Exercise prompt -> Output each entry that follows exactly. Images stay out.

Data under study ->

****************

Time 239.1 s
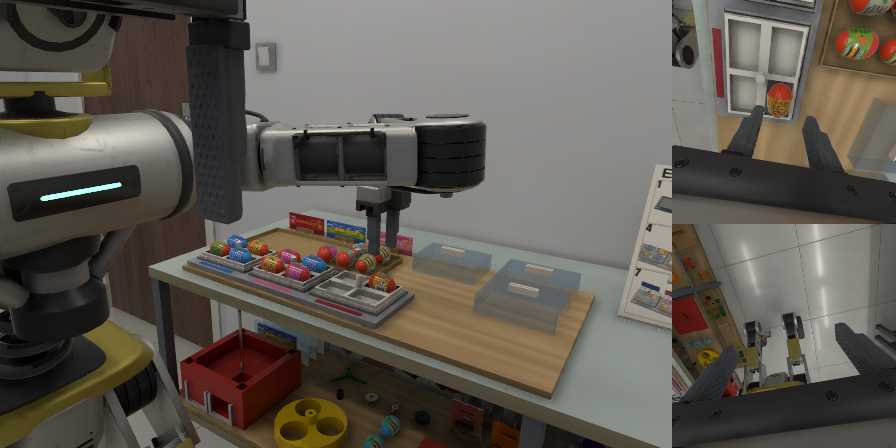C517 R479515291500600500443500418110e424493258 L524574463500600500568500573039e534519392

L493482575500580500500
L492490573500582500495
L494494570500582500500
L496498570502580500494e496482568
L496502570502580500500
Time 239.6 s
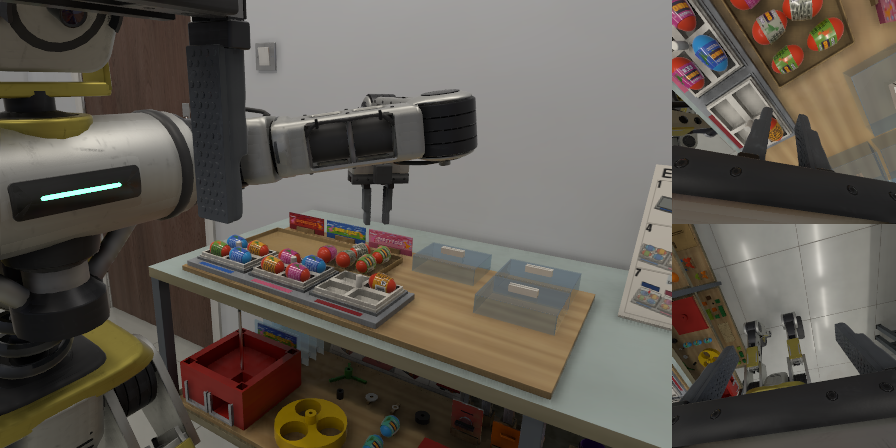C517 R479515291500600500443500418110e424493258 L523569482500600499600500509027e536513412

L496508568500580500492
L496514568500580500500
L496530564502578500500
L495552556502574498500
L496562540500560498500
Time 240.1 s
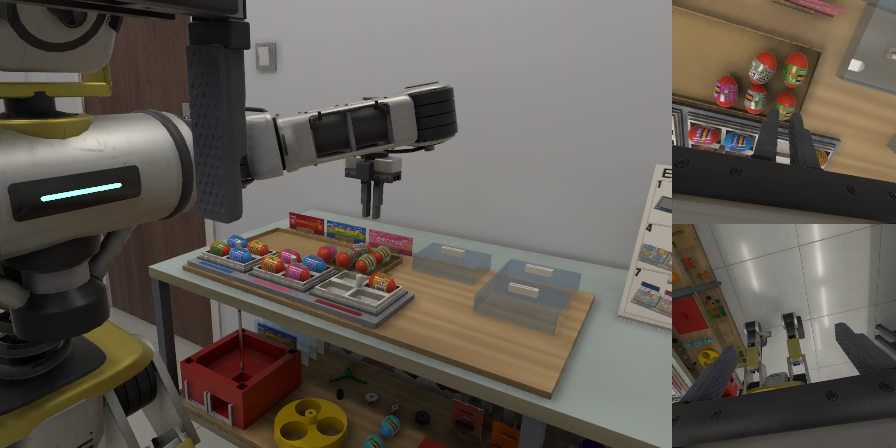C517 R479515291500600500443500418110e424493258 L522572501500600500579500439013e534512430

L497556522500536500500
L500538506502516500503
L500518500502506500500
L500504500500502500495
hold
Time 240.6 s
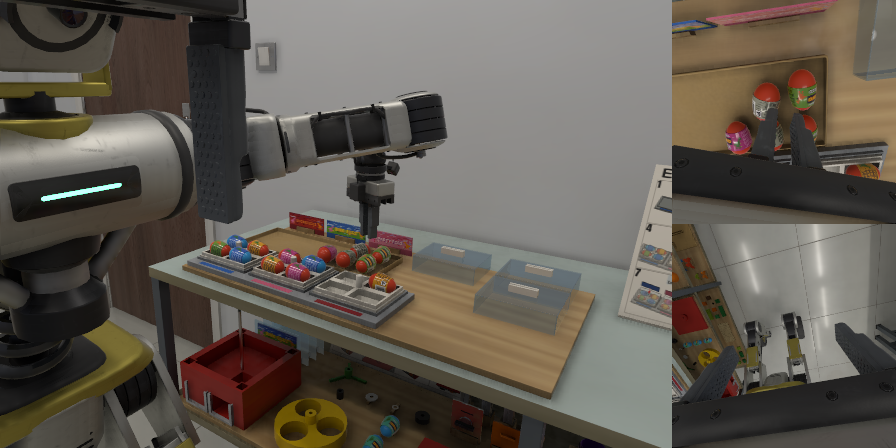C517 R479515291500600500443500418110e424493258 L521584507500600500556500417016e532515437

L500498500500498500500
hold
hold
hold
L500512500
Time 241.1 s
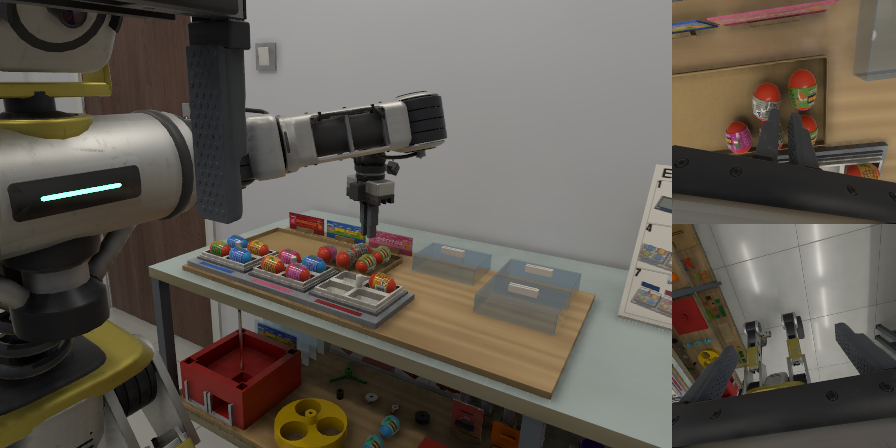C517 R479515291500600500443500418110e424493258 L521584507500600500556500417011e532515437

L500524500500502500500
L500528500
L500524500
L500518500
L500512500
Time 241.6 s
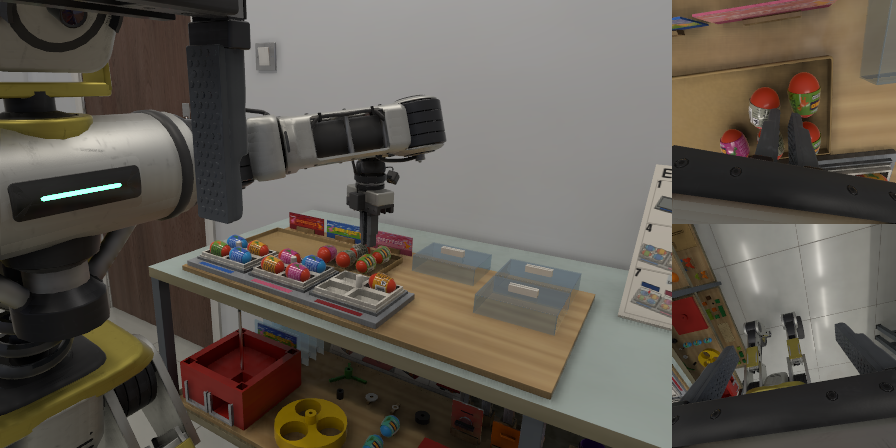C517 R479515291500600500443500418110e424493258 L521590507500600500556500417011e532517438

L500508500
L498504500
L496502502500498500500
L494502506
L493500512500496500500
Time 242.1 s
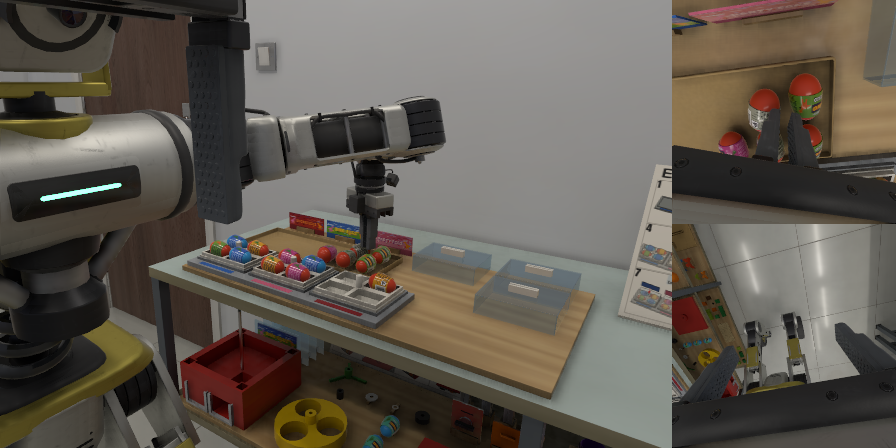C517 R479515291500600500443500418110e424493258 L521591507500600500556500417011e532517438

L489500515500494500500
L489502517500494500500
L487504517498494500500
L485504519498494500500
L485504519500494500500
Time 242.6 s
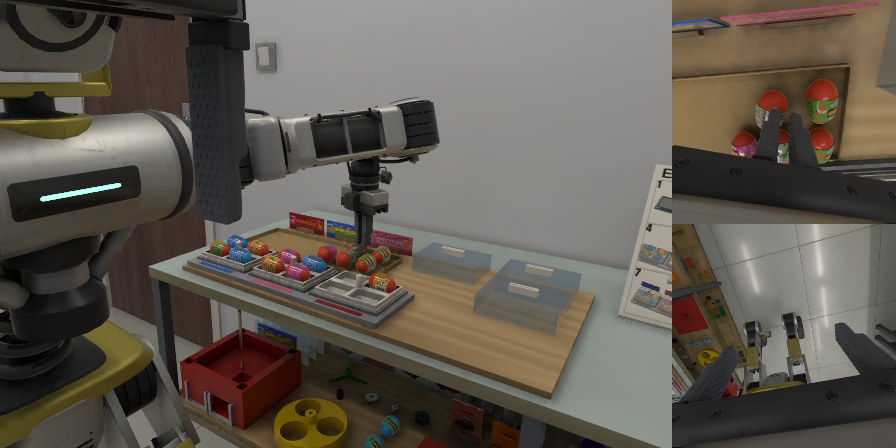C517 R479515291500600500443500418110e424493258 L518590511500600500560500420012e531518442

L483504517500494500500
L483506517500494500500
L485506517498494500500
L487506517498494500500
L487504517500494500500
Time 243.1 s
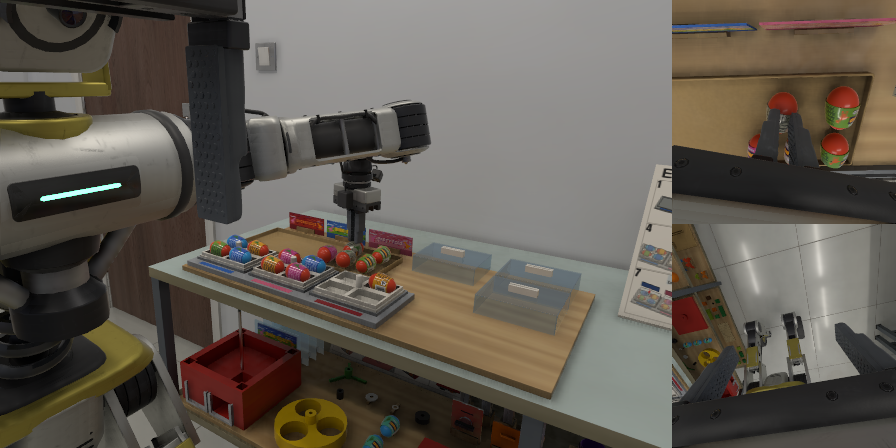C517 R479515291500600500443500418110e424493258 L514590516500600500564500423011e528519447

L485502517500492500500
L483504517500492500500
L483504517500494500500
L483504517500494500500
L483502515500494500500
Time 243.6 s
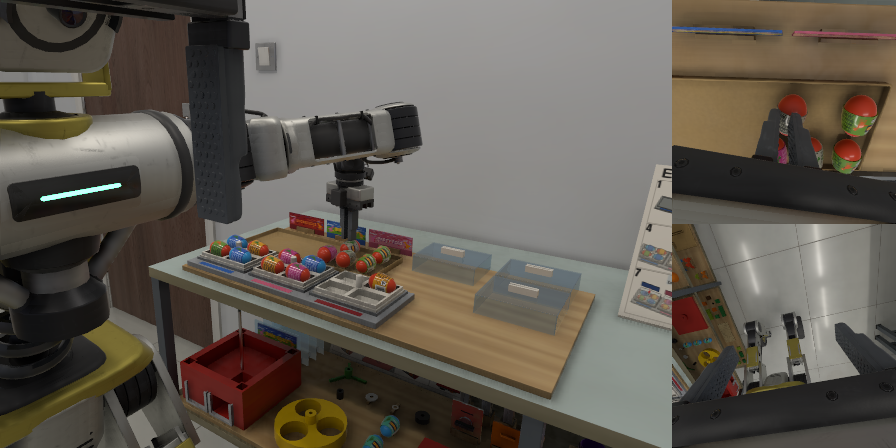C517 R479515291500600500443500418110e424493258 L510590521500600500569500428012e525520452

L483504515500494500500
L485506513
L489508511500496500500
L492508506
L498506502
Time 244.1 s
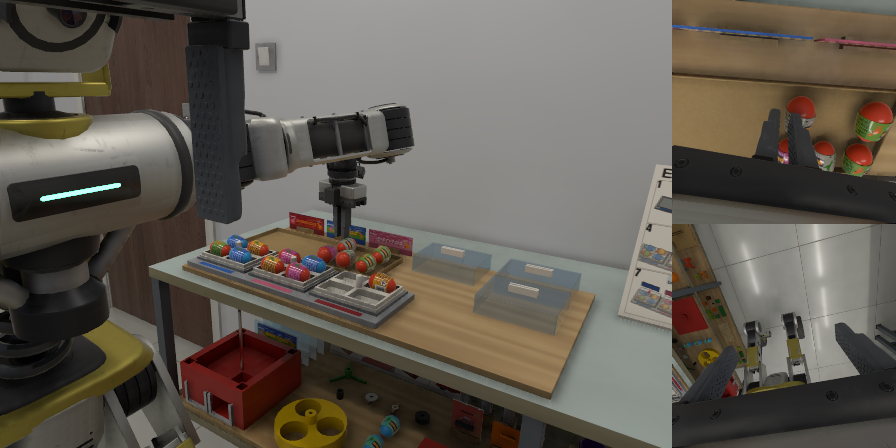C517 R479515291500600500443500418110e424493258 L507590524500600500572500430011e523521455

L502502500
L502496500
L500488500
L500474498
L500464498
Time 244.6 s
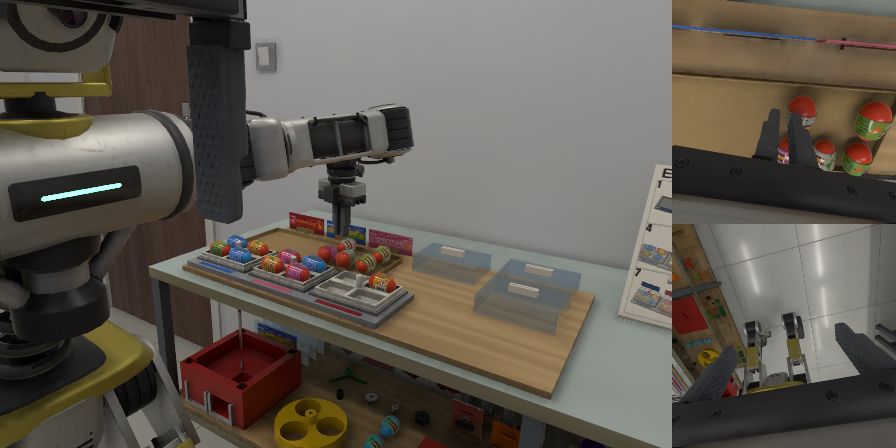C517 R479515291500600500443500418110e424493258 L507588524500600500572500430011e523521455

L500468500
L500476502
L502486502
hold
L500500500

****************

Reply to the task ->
Time 239.1 s
C517 R479515291500600500443500418110e424493258 L524574463500600500568500573039e534519392

L493482575500580500500
L492490573500582500495
L494494570500582500500
L496498570502580500494e496482568
L496502570502580500500
Time 239.6 s
C517 R479515291500600500443500418110e424493258 L523569482500600499600500509027e536513412

L496508568500580500492
L496514568500580500500
L496530564502578500500
L495552556502574498500
L496562540500560498500
Time 240.1 s
C517 R479515291500600500443500418110e424493258 L522572501500600500579500439013e534512430

L497556522500536500500
L500538506502516500503
L500518500502506500500
L500504500500502500495
hold
Time 240.6 s
C517 R479515291500600500443500418110e424493258 L521584507500600500556500417016e532515437

L500498500500498500500
hold
hold
hold
L500512500
Time 241.1 s
C517 R479515291500600500443500418110e424493258 L521584507500600500556500417011e532515437

L500524500500502500500
L500528500
L500524500
L500518500
L500512500
Time 241.6 s
C517 R479515291500600500443500418110e424493258 L521590507500600500556500417011e532517438

L500508500
L498504500
L496502502500498500500
L494502506
L493500512500496500500
Time 242.1 s
C517 R479515291500600500443500418110e424493258 L521591507500600500556500417011e532517438

L489500515500494500500
L489502517500494500500
L487504517498494500500
L485504519498494500500
L485504519500494500500
Time 242.6 s
C517 R479515291500600500443500418110e424493258 L518590511500600500560500420012e531518442

L483504517500494500500
L483506517500494500500
L485506517498494500500
L487506517498494500500
L487504517500494500500
Time 243.1 s
C517 R479515291500600500443500418110e424493258 L514590516500600500564500423011e528519447

L485502517500492500500
L483504517500492500500
L483504517500494500500
L483504517500494500500
L483502515500494500500
Time 243.6 s
C517 R479515291500600500443500418110e424493258 L510590521500600500569500428012e525520452

L483504515500494500500
L485506513
L489508511500496500500
L492508506
L498506502
Time 244.1 s
C517 R479515291500600500443500418110e424493258 L507590524500600500572500430011e523521455

L502502500
L502496500
L500488500
L500474498
L500464498
Time 244.6 s
C517 R479515291500600500443500418110e424493258 L507588524500600500572500430011e523521455

L500468500
L500476502
L502486502
hold
L500500500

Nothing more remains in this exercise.